At first, more hands on deck to answer customer feedback, confusion, or queries shall be a proactive and welcomed buffer as retailers adapt to GenAI’s capabilities. Real-time feedback from support teams will help retailers imagine all scenarios where tasks are too complex for GenAI tools. In these scenarios, chatbots must direct customers to an agent with a holding message, comparable to: “Offer not helpful? Contact an agent” button. Analyze this feedback day by day until all possible common queries are answered simply and robotically.
It’s essential that each one tasks GenAI tools undertake seamlessly transform into an agent chat that picks up where the chatbot left off if needed. It is also critical that customer support agents remain a key a part of the user journey, saving them for high-value tasks comparable to watching the information and identifying underlying causes of recurring customer issues. This manner, retailers have a basis to propose solutions and stop future problems with automated response channels.
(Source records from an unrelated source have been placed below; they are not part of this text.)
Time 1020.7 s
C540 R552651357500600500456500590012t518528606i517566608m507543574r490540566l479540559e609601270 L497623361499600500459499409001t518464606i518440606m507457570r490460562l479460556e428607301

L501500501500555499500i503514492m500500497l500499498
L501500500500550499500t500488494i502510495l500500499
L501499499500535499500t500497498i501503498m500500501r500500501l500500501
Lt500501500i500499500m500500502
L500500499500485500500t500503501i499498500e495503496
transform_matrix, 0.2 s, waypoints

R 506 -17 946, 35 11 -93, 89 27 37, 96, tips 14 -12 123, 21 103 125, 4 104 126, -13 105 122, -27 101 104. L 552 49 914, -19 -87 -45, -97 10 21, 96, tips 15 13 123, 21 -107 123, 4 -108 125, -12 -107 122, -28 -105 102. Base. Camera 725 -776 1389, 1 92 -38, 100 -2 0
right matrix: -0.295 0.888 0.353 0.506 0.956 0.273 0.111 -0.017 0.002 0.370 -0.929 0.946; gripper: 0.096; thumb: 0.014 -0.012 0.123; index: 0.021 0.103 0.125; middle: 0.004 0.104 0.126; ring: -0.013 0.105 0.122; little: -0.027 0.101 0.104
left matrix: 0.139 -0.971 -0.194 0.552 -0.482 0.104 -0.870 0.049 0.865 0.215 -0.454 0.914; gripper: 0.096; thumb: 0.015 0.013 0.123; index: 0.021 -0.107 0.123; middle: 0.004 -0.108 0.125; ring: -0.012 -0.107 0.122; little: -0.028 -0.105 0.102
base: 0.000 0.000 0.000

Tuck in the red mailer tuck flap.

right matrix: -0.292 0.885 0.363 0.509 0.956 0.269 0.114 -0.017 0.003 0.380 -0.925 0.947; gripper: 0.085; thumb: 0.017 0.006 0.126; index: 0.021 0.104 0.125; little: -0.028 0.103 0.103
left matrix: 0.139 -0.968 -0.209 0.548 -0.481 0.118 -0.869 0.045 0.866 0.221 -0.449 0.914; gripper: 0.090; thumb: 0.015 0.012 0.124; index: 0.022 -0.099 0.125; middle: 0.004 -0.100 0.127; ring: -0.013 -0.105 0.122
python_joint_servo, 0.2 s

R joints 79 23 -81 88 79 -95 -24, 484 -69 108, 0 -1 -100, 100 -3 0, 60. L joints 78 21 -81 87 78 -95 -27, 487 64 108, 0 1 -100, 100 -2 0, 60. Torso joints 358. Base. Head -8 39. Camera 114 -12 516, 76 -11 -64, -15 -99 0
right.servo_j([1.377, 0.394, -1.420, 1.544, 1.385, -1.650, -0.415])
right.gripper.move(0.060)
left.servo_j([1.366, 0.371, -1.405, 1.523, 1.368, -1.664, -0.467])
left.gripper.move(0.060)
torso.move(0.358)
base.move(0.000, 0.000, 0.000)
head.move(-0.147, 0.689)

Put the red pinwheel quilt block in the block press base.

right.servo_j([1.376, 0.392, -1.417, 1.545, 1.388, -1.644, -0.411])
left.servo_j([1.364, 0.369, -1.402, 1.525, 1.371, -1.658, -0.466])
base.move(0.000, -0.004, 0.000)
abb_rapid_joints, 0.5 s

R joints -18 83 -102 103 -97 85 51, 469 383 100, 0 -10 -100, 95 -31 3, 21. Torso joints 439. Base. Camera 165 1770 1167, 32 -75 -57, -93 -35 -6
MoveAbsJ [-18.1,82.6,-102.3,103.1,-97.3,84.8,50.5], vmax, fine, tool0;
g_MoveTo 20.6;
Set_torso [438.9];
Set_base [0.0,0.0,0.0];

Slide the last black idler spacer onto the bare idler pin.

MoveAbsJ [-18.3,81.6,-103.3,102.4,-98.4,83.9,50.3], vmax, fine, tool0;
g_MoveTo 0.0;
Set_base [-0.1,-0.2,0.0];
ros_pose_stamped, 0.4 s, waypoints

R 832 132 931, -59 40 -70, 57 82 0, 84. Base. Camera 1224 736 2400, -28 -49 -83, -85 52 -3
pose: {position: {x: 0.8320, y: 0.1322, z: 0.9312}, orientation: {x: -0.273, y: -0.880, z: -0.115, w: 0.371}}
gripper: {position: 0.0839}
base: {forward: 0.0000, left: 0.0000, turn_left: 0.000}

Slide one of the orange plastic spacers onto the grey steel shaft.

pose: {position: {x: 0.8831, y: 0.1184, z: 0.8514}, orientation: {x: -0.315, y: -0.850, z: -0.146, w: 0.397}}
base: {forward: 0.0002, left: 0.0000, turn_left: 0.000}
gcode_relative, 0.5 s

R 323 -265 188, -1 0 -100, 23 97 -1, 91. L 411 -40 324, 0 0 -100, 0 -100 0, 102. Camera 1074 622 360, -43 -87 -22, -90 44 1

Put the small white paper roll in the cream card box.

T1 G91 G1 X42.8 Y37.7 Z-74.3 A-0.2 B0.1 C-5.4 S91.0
Whether retailers decide to adopt GenAI or not, competitors, customers, and malicious actors will. Preparing team members with easy use cases will help them adjust to latest ways of working and higher understand the brand new potential threatscape. Retailers can leverage out-of-the-box tools and trial GenAI projects in a phased approach, constructing on their teams’ knowledge and expertise with more advanced algorithms every time a project is fulfilled successfully. By automating the transactional tasks and keeping an authority team of human agents, customers can enjoy quicker access to desired products and feel reassured there’s an agent a call away in the event that they need them.